Dan Sugalski wrote:
> >If the internal string API is a tree instead of a contiguous memory block,
> >the tagging could be done at the node or branch level.
> >
> >Besides, you get nondestructive inserts.
>
> Yup. The only problem is that it makes the string data significantly more
> complex. I don't think it's a win for raw data. Perhaps for fancier data
> it'd work.
the simplest tree is one node with a raw block in it. Only when you start
doing
things to it
substr($A, 27, 3, $B)
and suchlike
does deferring the copying give a win.
Say $A is 35 megabytes long and $B is 23K. Currently, and in any
string representation that uses raw blocks, we have to do these things:
copy substr($A,27,3) to return value if needed
Allocate a new 36M block
copy substr($A,0,27)
copy $B
copy substr($A,30)
set $A's data pointer to the new block
free $A's old block
With a tree representation, the assign-to-middle operation becomes:
Return Value if needed is substr($A,27,3)
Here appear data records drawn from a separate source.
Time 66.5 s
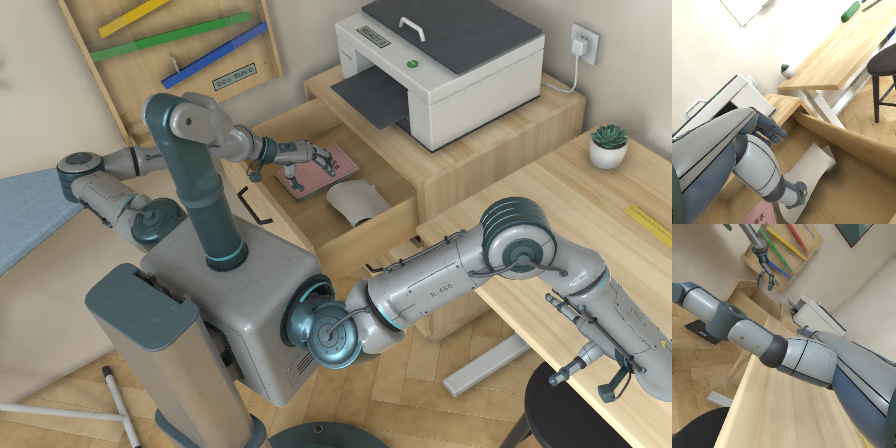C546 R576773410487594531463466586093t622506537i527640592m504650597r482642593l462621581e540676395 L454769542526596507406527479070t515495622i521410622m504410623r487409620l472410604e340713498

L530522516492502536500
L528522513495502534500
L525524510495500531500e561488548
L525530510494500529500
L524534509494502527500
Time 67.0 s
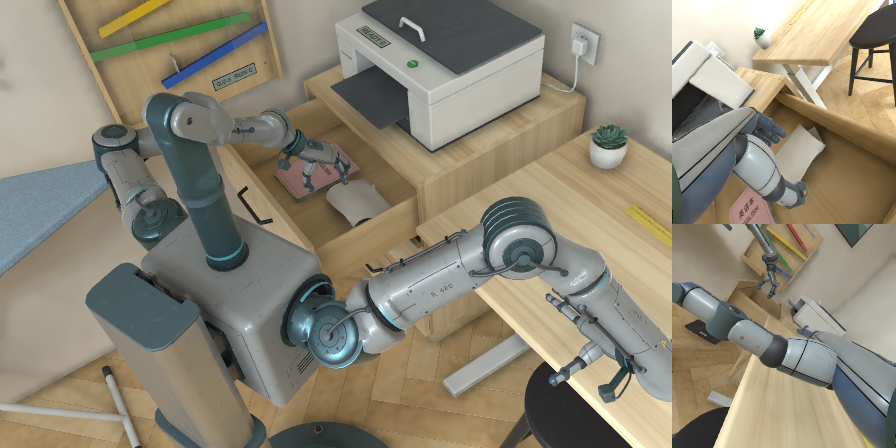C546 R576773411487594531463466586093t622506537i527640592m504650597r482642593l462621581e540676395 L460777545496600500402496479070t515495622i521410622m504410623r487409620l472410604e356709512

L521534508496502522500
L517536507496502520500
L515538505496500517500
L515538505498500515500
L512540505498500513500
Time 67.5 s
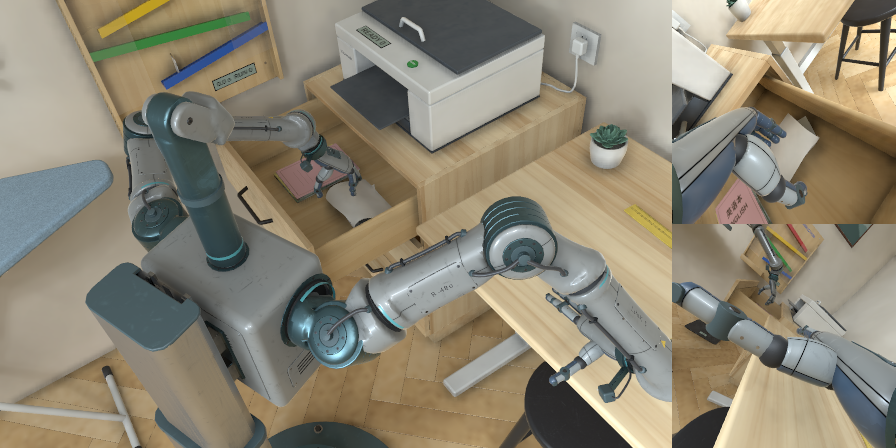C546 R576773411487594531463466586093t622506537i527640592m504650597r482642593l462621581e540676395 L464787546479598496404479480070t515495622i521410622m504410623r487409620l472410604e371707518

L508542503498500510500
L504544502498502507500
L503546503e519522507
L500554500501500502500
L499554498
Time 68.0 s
Create a new string-segment-list-node
Segment 1: substr($A,0,27)
Segment 2: $B (which might be another tree)
Segment 3: substr($A,30)
return $A's old top node to the node pool
set $A's data pointer to the new top node
set $B to copy-on-write mode, so future changes to $B do not affect $A
no new allocations!
This kind of thing also allows us to do "live interpolation" in which
ql" this will $change "
might rewrite to a magic scalar that evaluates the join every time
it is fetched instead of once when it is built.
Mixed-type? Yes! You could even have a value that is not a string at all,
hanging off your string tree.